- Origin: Massachusetts, U.S.
- Genres: Melodic death metal; Death 'n' roll;
- Years active: 1998–2003; 2006–present;
- Labels: Metal Blade Records; Lifeforce Records; Black Market Activities;
- Members: Mike McKenzie Greg Weeks Brendan Roche
- Website: Official Myspace page

= Beyond the Sixth Seal =

American metal band

Beyond the Sixth Seal is a side-project of Mike McKenzie and Greg Weeks of The Red Chord. They were formed as a thrash metal band in the suburbs of Boston in 1998 and released a few demos. In the summer of 2000, bassist Adam Wentworth (The Red Chord) joined BTSS to record their debut EP, A Homicide Divine, in early 2001.

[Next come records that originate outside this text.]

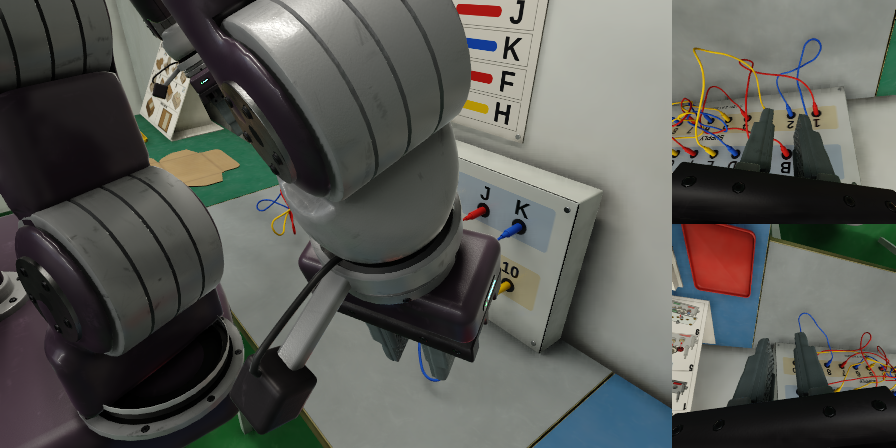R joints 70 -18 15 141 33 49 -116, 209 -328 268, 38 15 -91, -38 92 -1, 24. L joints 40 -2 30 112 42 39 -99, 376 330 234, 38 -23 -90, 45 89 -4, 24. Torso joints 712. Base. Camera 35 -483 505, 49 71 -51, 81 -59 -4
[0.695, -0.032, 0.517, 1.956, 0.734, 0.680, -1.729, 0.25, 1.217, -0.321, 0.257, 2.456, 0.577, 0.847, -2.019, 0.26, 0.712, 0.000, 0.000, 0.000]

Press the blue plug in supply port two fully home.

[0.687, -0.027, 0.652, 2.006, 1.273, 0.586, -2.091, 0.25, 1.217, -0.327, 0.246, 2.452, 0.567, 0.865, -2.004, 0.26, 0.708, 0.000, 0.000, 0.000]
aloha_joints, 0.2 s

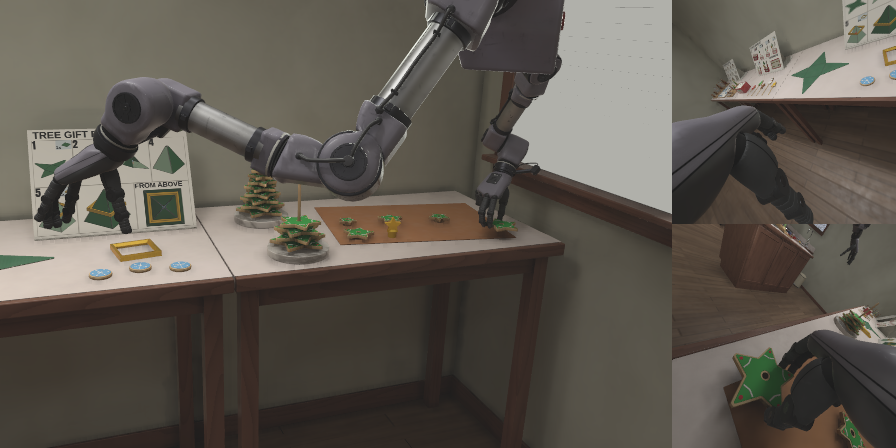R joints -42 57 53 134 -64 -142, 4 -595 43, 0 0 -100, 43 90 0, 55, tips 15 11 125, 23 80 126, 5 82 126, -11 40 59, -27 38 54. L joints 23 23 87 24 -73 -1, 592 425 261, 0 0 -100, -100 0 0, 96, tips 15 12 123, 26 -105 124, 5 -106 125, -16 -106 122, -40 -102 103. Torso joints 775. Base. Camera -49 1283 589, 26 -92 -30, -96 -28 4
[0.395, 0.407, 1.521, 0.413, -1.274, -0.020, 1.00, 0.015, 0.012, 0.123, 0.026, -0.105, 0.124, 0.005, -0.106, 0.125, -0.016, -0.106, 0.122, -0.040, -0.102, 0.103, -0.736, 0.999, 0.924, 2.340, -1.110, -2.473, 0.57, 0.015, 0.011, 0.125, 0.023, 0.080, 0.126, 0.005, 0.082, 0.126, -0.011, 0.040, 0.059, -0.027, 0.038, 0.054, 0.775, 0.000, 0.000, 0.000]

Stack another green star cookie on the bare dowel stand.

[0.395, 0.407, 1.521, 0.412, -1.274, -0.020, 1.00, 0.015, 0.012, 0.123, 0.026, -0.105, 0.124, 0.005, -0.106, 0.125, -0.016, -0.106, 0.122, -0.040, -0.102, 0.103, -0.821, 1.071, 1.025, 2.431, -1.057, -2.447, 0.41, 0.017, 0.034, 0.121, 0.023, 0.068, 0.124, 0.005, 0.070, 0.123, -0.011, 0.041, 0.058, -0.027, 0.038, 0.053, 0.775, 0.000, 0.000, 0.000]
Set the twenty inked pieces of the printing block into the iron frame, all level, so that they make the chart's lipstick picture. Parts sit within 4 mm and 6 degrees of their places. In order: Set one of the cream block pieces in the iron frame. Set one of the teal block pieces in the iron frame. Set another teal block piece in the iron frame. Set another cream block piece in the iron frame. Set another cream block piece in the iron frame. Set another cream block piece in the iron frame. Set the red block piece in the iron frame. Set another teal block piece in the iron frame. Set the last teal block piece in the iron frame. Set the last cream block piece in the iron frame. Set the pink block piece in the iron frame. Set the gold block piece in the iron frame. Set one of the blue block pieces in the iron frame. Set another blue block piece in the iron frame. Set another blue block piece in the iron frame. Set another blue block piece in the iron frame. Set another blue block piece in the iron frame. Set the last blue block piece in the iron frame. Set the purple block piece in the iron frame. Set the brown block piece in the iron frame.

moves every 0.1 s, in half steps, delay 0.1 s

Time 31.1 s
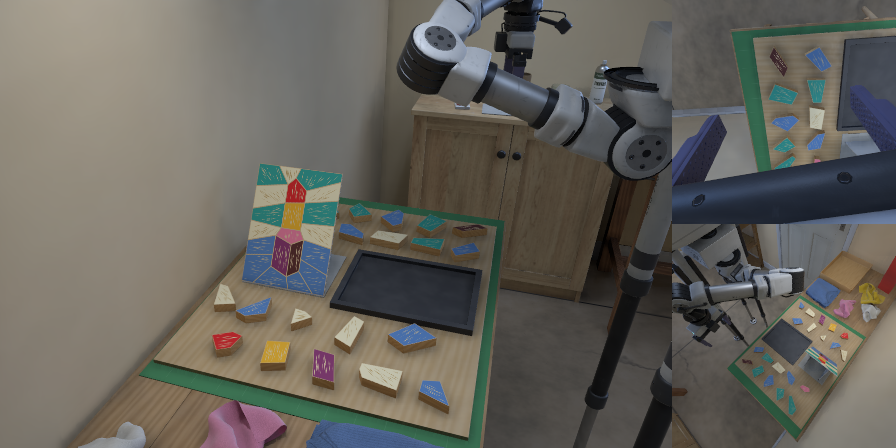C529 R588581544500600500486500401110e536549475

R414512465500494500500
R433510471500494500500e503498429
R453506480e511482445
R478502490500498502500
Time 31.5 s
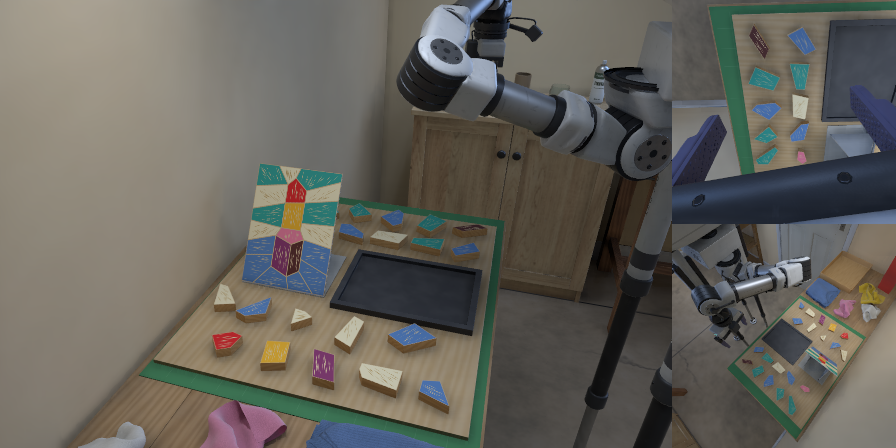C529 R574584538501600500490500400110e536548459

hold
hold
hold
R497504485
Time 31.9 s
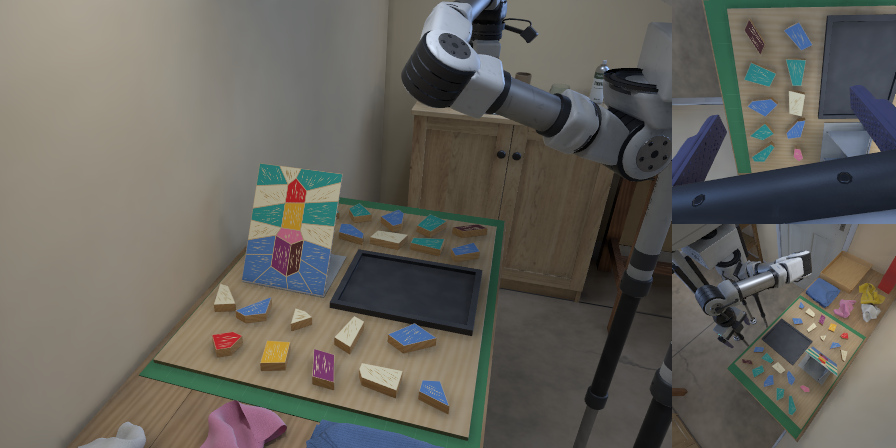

After a European tour and a series of shows in the United States, writing for the full length began. Earth And Sphere was written during a major line-up change. Wentworth moved to guitar and Rob Devlin (guitar) and Lawrence Kwong (vocals) exited the band. Beyond the Sixth Seal continued writing the album while searching for replacements. The first to join was bassist Matt Woods (American Nightmare), followed shortly after by singer Mike McKenzie (also of The Red Chord). The album was released in 2002 on German label Lifeforce Records. Beyond the Sixth Seal disbanded the following year in 2003.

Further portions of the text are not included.